2nd May 2020, 5 min read

Encoding binary in ASCII very fast

8 thoughts on “Encoding binary in ASCII very fast”

Jeff Epler says:

May 2, 2020 at 8:12 pm

Is the input range actually up to 2⁵⁶, rather than 2⁴⁸ as the comment currently suggests?
1. Daniel Lemire says:
  
  May 2, 2020 at 8:24 pm
  
  Yes. You are correct.
Gil Pedersen says:

May 2, 2020 at 9:07 pm

To encode in four instructions:

uint64_t convert_to_ascii(uint64_t x) { return ((0x2040810204081 * (x & 0x80808080808080)) & 0xff80808080808080) ^ x; }
Travis Downs says:

May 15, 2020 at 11:44 pm

If you are willing to use a bigger chunk size, you can probably do it faster with something like:

uint64_t encode(uint64_t bits, uint64_t& high) { high = (high >> 1) | (bits & 0x8080808080808080) ; return bits & 0x7F7F7F7F7F7F7F7F; }
// encode a 64-byte input chunk into 72 output bytes uint64_t high = 0; for (size_t i = 0; i < 8; i++) result[0] = encode(input[0], high); result[8] = high;

By my count this is fewer operations and all basic ops: no potentially expensive multiply. Also, it processes 8 bytes at a time, not 7, which keeps all accesses aligned (this matters much more on non-x86).

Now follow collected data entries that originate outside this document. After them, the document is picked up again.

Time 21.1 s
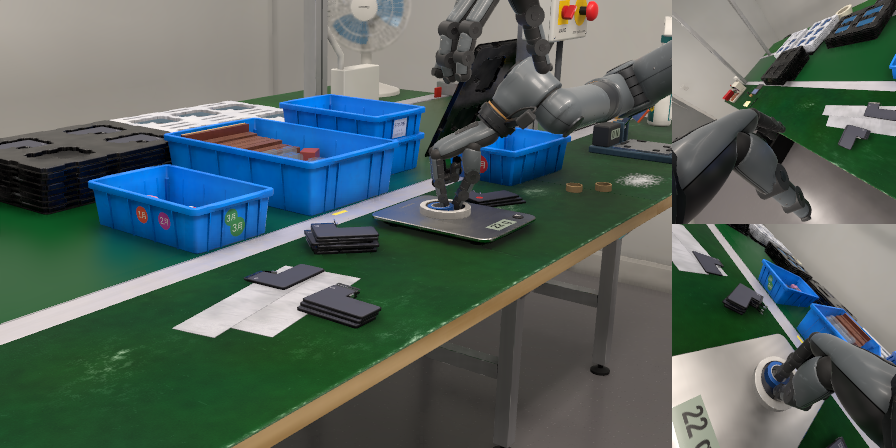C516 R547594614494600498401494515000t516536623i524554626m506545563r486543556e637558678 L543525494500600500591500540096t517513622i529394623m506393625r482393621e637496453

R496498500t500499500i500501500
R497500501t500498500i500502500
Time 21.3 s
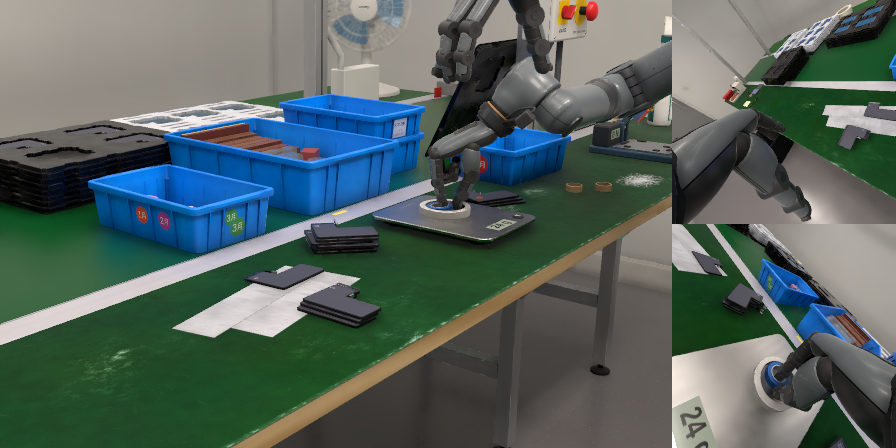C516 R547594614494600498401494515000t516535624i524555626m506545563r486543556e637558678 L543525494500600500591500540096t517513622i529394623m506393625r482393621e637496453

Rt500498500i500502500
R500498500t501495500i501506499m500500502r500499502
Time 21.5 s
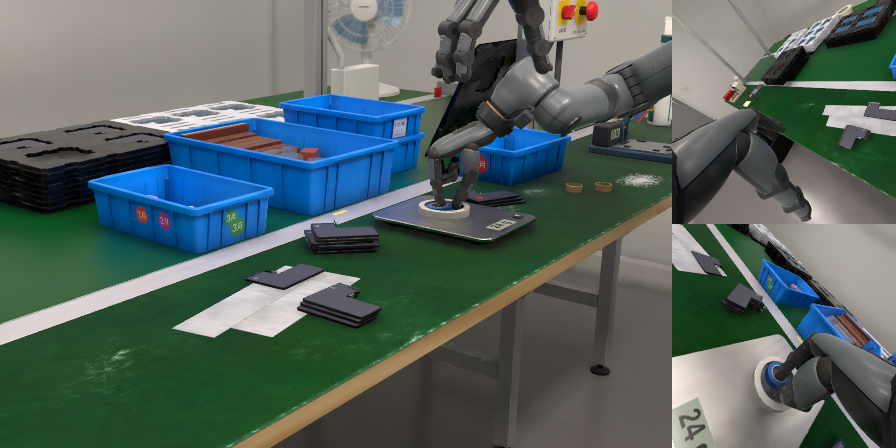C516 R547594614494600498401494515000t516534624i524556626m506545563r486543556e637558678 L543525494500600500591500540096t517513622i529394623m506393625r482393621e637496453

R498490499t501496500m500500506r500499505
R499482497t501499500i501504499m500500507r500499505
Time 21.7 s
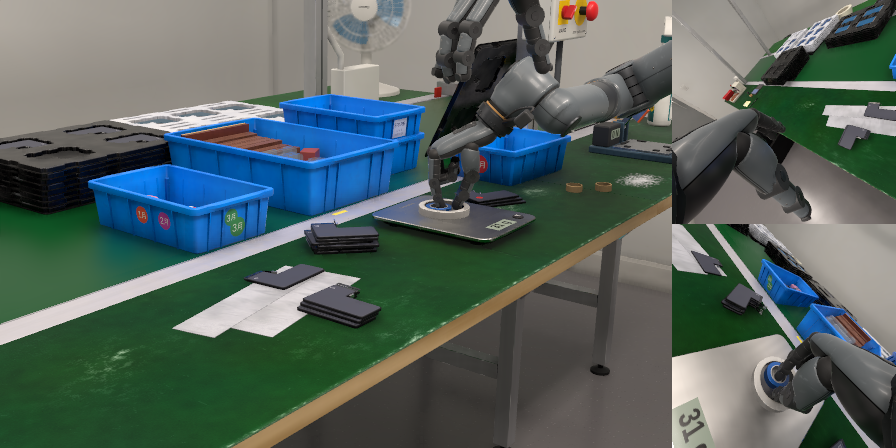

On x86, you could take advantage of LEA, which can do (bits << 1) + x in a single instruction, but because you’re shifting left, not right, I think you can only process 7 bytes at a time (like your suggested algorithm), losing some benefit. Still, even at 7 bytes i calculate this as fewer total ops.
1. randomPoster says:
  
  May 18, 2020 at 7:06 am
  
  You must stop your loop one step before, and encode 56bytes in 64bytes, otherwise result[8] will not fit in ascii.
  1. Travis Downs says:
    
    May 19, 2020 at 12:02 am
    
    Yes, that’s right: it should only be 7 iterations of the inner loop before storing the upper bits.
Travis Downs says:

May 15, 2020 at 11:58 pm

The formatter wrecks the indentation in the code samples, but that should be:

for (size_t i = 0; i < 8; i++) result[i] = encode(input[i], high); result[8] = high;
Steven Stewart-Gallus says:

May 23, 2020 at 1:01 am

Less instructions is not always faster.
Not sure what the best way to exploit ILP is though.